February 11, 2005

via U.S. mail

Mr. L. Decker Dawson
Chief Executive Officer
Dawson Geophysical Company
508 West Wall, Suite 800
Midland, Texas 79701

      Re:	Dawson Geophysical Company
      	Form S-3 filed December 14, 2004, as amended
      File No. 333-121236

      Form 10-K for the year ended September 30, 2004
      Filed December 10, 2004
      File No. 0-10144

      Definitive Proxy Statement on Schedule 14A
      Filed December 10, 2004

Dear Mr. Dawson:

      We have reviewed your filings and have the following
comments.
Where indicated, we think you should revise your documents in
response to these comments.  If you disagree, we will consider
your
explanation as to why our comment is inapplicable or a revision is
unnecessary.  Please be as detailed as necessary in your
explanation.
In some of our comments, we may ask you to provide us with
supplemental information so we may better understand your
disclosure.
After reviewing this information, we may or may not raise
additional
comments.

      Please understand that the purpose of our review process is
to
assist you in your compliance with the applicable disclosure
requirements and to enhance the overall disclosure in your
filings.
We look forward to working with you in these respects.  We welcome
any questions you may have about our comments or on any other
aspect
of our review.  Feel free to call us at the telephone numbers
listed
at the end of this letter.

Form S-3

General

1. We remind you of prior comment 3.  We may have additional
comments
once you supply omitted information and file missing exhibits,
including the opinion of counsel.

2. Please include updated financial statements in your next
amended
filing pursuant to Rule 3-12 of Regulation S-X.

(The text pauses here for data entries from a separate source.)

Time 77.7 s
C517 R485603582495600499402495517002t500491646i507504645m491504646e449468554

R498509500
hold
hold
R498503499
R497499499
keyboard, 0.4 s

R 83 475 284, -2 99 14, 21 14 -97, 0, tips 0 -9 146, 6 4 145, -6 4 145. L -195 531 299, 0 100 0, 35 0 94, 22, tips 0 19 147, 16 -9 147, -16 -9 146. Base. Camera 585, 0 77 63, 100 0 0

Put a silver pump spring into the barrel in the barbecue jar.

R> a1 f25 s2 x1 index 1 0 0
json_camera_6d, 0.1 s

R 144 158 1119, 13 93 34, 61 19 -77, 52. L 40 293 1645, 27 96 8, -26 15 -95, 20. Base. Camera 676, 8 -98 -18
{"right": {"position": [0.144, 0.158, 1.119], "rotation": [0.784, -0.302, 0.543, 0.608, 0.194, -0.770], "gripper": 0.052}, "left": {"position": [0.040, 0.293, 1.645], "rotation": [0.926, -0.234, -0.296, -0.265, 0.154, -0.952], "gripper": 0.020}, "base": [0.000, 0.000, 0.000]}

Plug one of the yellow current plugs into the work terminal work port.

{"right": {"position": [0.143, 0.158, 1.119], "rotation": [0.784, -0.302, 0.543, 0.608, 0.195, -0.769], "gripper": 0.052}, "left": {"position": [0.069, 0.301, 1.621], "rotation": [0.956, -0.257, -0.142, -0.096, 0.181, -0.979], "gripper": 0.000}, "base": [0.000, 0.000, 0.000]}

Table of Contents, page ii

3. The last sentence remains inappropriate.  We would not object
if
the sentence ended after the word "accurate."

Selected Financial Data, page 11

4. In the statement beginning with "Additional selected financial
data", please change "fiscal years preceding September 30, 2004"
to
fiscal years preceding September 30, 2002.

Liquidity and Capital Resources, page 16

5. We noted that you have included an introductory paragraph to
the
Liquidity and Capital Resources section in response to our prior
comment #13. However, we noted no changes to the discussion on
cash
flows which appeared general and does not specifically address the
changes in operating and investing activities. For example, in
your
discussion, you explained that net cash provided by operating
activities primarily reflects results of operations offset by
changes
in working capital components but did not provide any specific
reasons for changes in working capital components. Please expand
your
discussion to provide an explanation for each material change in
your
working capital accounts.

Electronic Distribution, page 30

6. Notwithstanding your response to prior comment 18, we reissue
the
comment.  If you intend to retain limiting language in that
regard,
it must be consistent, clear and appropriate.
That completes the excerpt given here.